For years, we have been told what we are against — against the left, against wokeism, against decline. But opposition alone does not define a movement, and it certainly does not define a moral vision.

We are not here to cling to the past or wallow in grievance. We are not the movement of rage. We are the movement of reason and hope.

The media, as usual, are eager to supply their own answer. The New York Times recently suggested that Nick Fuentes represents the “future” of conservatism. That’s nonsense — a distortion of both truth and tradition. Fuentes and those like him do not represent American conservatism. They represent its counterfeit.

Real conservatism is not rage. It is reverence. It does not treat the past as a museum, but as a teacher. America’s founders asked us to preserve their principles and improve upon their practice. That means understanding what we are conserving — a living covenant, not a relic.

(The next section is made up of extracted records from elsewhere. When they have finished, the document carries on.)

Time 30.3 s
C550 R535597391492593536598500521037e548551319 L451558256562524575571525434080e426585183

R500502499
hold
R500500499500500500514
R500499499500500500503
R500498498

Conservatism as stewardship

In 2025, conservatism means stewardship — of a nation, a culture, and a moral inheritance too precious to abandon. To conserve is not to freeze history. It is to stand guard over what is essential. We are custodians of an experiment in liberty that rests on the belief that rights come not from kings or Congress, but from the Creator.

That belief built this country. It will be what saves it. The Constitution is a covenant between generations. Conservatism is the duty to keep that covenant alive — to preserve what works, correct what fails, and pass on both wisdom and freedom to those who come next.

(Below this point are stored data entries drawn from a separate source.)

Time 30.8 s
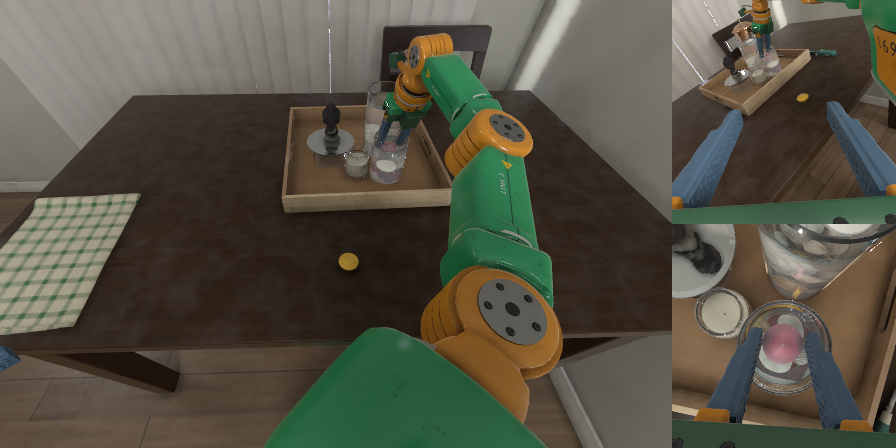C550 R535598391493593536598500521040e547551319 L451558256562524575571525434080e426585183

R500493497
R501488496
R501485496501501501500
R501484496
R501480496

Economics, culture, and morality are inseparable. Debt is not only fiscal; it is moral. Spending what belongs to the unborn is theft. Dependence is not compassion; it is weakness parading as virtue. A society that trades responsibility for comfort teaches citizens how to live as slaves.

Freedom without virtue is not freedom; it is chaos. A culture that mocks faith cannot defend liberty, and a nation that rejects truth cannot sustain justice. Conservatism must again become the moral compass of a disoriented people, reminding America that liberty survives only when anchored to virtue.

Rebuilding what is broken

We cannot define ourselves by what we oppose. We must build families, communities, and institutions that endure. Government is broken because education is broken, and education is broken because we abandoned the formation of the mind and the soul. The work ahead is competence, not cynicism.

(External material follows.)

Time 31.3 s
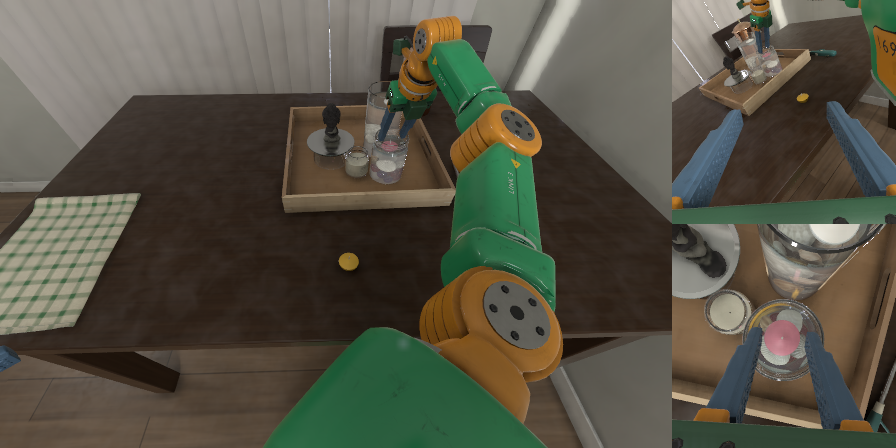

Conservatives should embrace innovation and technology while rejecting the chaos of Silicon Valley. Progress must not come at the expense of principle. Technology must strengthen people, not replace them. Artificial intelligence should remain a servant, never a master. The true strength of a nation is not measured by data or bureaucracy, but by the quiet webs of family, faith, and service that hold communities together. When Washington falters — and it will — those neighborhoods must stand.

Eric Lee / Stringer | Getty Images

This is the real work of conservatism: to conserve what is good and true and to reform what has decayed. It is not about slogans; it is about stewardship — the patient labor of building a civilization that remembers what it stands for.

A creed for the rising generation

We are not here to cling to the past or wallow in grievance. We are not the movement of rage. We are the movement of reason and hope.

For the rising generation, conservatism cannot be nostalgia. It must be more than a memory of 9/11 or admiration for a Reagan era they never lived through. Many young Americans did not experience those moments — and they should not have to in order to grasp the lessons they taught and the truths they embodied. The next chapter is not about preserving relics but renewing purpose. It must speak to conviction, not cynicism; to moral clarity, not despair.

Young people are searching for meaning in a culture that mocks truth and empties life of purpose. Conservatism should be the moral compass that reminds them freedom is responsibility and that faith, family, and moral courage remain the surest rebellions against hopelessness.

To be a conservative in 2025 is to defend the enduring principles of American liberty while stewarding the culture, the economy, and the spirit of a free people. It is to stand for truth when truth is unfashionable and to guard moral order when the world celebrates chaos.

We are not merely holding the torch. We are relighting it.